Among the top 50 proteins, several were found to be associated with cardiovascular or atherosclerotic disease. The adaptor protein FADD participates in the process of apoptosis.⁵⁰ In a population-based cohort study, increased level of FADD was associated with higher incidence of coronary events during a mean follow-up of 19 years³⁵. As a mitochondrial oxidoreductase, AIFM1 contributes to cell death programs and assembly of respiratory chain. Abnormal expression of AIFM1 leads to mitochondrial dysfunction which may contribute to mechanism of atherosclerosis as mitochondria plays an importance role in atherogenesis^{51, 52}. In another study that performed serum proteomic study based on samples from “Munich Vascular Biobank”, AIFM1 was upregulated in patients with vulnerable carotid atherosclerotic lesions.³⁶ In addition, immunostaining showed higher expression of AIFM1 in patients with unstable plaque, and enriched staining of AIFM1 was observed in regions where apoptosis occurred such as the necrotic core and the shoulder regions of the advanced CAP³⁶. In one proteomic study based on the clot retrieved during acute thrombectomy from acute stroke patients (stroke etiology-predominantly atrial fibrillation), PGK1 was found to be positive in all the emboli and was associated with high LDL levels, however it does not appear to be specifically related to intracranial atherosclerosis and the study was underpowered to detected the PGK1 difference among different stroke etiologies given small sample size ³⁷.

Previously identified proteins that were associated with extracranial atherosclerotic plaques, such as APCS, CTSD and MMP12 ^40–42 were positively correlated with degree of the atherosclerotic changes in this study (Figure 3A, B and C), although they were not statistically significant DEPs after multiple test adjustment.
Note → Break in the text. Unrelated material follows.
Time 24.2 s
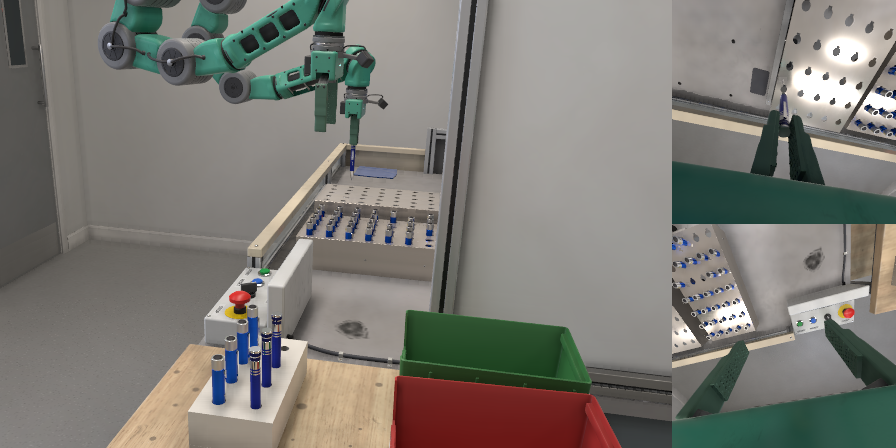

This highlighted that the intracranial and extracranial atherosclerosis may have different proteomic signatures.

DEP signatures are enriched for GO pathways relevant to ICAD

Among the top 20 most significantly upregulated pathways (Figure 2C), structural constituent of chromatin, nucleosome, protein -DNA complex, and DNA packing complex are the pathways involved in genetic activity such as transcription, packaging, rearrangement, replication and repair and posttranslational modifications; protein-lipid complex, plasma lipoprotein particle, and lipoprotein particle are pathways related to lipid metabolism; heparin binding, one type of glycosaminoglycan binding, is involved in vascular biology such as coagulation, anticoagulation and inflammation⁵³. These findings are consistent with the previously reported pathways related to atherosclerosis. For example, chromatin remodeling was found to play important roles in cardiovascular disease⁵⁴. In one study focusing on coronary artery disease, plasma nucleosome complexes were significantly elevated in patients with either severe coronary atherosclerosis or extremely calcified coronary arteries⁵⁵. Consistent with current literature on genetic factors associated with intracranial atherosclerosis,³⁹ our study showed the APOE and LPL gene were upregulated as the degree of the atherosclerosis worsene.

Limitations

Firstly, one major limitation includes small sample size, as only 18 samples were included in the current study. Secondly, as some samples with different degree of atherosclerotic changes were from different subjects, along with the small sample size, it is challenging to adjust cofounders, such as demographics and cardiovascular risk factors. Lastly, the assessment of degree of atherosclerotic disease was based on visual assessment of fresh samples, which may not be as accurate as the assessment based on the fixed tissue; however it is not feasible to perform formalin fixation and hematoxylin and eosin staining on fresh tissue that will be prepared for proteomics, as the proteomic profiling will be affected by the formalin fixation process.